Comme je l'ai dit avant, Jennifer Lynch nous offre ici quelque chose de fondamentalement différent de son père qui explorait les thématiques de l'inconscient et du rêve via des mises en abîme et une construction narrative nébuleuse volontaire pour désorienter les spectateurs. Les réfractaires à ce type de cinéma seront ravis d'apprendre que l'intrigue est on ne peut plus claire, et que jamais il n'y a aura de volonté de désorienter. L'intrigue est tout ce qu'il y a de plus cohérente et se montre simple à suivre vu qu'elle agit la plupart du temps comme une sorte de huis clos se déroulant dans la maison de notre tueur, et tout cela en nous offrant un scénario original et une ambiance aux petits oignons. Bien sûr, le passé du tueur sera lui aussi mis de temps en temps en avant via l'apparition de quelques flash-back nous montrant l'enfance infâme (et le mot est faible !) de notre tueur. 

J'émets cependant quelques réserves sur le genre épouvante-horreur mentionné par le distributeur du film car à aucun moment, ce style ne m'a frappé durant le visionnage. Tout d'abord, et nous serons clairs, il n'y a pas une once d'épouvante dans le récit et quant à l'horreur, disons qu'elle est davantage psychologique et suggérée que réellement viscérale. Le film s'attarde surtout à nous raconter et montrer les liens complexes existant entre le bourreau et sa victime carrément enchaînée à un mur.
Ne vous attendez donc pas à des effluves de sang et à un massacre dans les règles de l'art car ici Jennifer, comme son père, mise avant tout sur l'ambiance et la psychologie, mais aussi le travail d'acteurs des personnages dans ce cas précis.

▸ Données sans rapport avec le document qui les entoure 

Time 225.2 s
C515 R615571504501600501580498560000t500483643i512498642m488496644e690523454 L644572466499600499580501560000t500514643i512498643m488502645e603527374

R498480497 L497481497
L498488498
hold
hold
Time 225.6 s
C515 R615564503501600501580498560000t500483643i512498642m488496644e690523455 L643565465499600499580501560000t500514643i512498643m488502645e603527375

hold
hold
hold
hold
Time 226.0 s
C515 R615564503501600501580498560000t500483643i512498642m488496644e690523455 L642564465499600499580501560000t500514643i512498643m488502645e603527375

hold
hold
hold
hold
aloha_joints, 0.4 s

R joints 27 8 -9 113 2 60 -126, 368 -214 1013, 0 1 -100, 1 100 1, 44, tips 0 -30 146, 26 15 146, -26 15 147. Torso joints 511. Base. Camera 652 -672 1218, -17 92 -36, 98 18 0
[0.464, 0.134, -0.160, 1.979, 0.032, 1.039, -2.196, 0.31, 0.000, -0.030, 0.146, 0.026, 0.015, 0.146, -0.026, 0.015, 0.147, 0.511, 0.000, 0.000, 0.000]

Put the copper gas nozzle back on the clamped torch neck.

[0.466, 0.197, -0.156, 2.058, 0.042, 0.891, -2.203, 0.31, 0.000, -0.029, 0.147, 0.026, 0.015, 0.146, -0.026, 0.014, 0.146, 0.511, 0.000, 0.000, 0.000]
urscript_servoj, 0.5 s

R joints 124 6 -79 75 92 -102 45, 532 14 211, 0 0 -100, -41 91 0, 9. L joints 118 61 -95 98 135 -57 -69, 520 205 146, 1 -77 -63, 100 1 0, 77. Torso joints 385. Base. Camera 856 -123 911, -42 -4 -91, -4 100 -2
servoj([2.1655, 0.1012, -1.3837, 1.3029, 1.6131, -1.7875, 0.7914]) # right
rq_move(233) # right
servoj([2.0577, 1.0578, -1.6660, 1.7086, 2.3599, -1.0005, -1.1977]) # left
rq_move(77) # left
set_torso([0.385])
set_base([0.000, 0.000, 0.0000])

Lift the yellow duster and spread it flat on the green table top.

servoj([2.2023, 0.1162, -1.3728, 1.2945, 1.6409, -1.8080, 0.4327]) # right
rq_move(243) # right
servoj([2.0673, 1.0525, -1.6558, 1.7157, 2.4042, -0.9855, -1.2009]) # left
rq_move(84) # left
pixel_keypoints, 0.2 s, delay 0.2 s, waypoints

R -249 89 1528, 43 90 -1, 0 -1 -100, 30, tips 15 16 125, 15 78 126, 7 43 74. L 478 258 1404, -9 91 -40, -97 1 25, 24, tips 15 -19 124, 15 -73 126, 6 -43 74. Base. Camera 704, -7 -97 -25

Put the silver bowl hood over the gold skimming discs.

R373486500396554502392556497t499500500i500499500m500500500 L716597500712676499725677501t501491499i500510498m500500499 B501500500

Le long-métrage se veut relativement posé à ce niveau mais peu importe, on reste terrifié par le destin de ce garçon isolé de tous et à la merci d'un tueur sans pitié. En cela, Jennifer Lynch fait honneur à son père (j'ai l'impression de me répéter, mais c'est l'impression qui reste après le visionnage du film qui nous fout une claque alors que l'on n'en attendait pas grand chose au départ). 

Fort heureusement, l'intrigue ne se résumera pas à la relation entre nos deux acteurs principaux même si celle-ci est au centre du scénario. Bob tient à faire de Rabbit son digne successeur, mais rien ne se passera comme prévu et divers évènements vont faire en sorte d'apporter un peu de piment dans la sauce si je peux m'exprimer ainsi. Le long-métrage a une certaine intensité propre à lui-même tout au long du récit (avec des moments plus calmes bien évidemment).
En conclusion, Jennifer Lynch nous offre ici une très bonne surprise mettant en scène une relation bourreau-victime du plus bel effet avec des personnages forts en caractère et qui ont une vraie présence, ce qui manque à la majorité des acteurs hollywoodiens actuels. Rajoutez à cela un boulot impeccable sur toute la plastique du film (décors, éclairages, lumières, les plans de caméra toujours bien lisibles), et vous obtenez une petite pépite malheureusement méconnue, mais qui se montre diablement efficace et a le mérite de se démarquer du tueur classique sans foi ni loi. J'ai l'impression que ma chronique est un peu plus courte que d'habitude, mais je ne trouve franchement rien d'autre à dire excepté : "Une réalisatrice prometteuse et à suivre".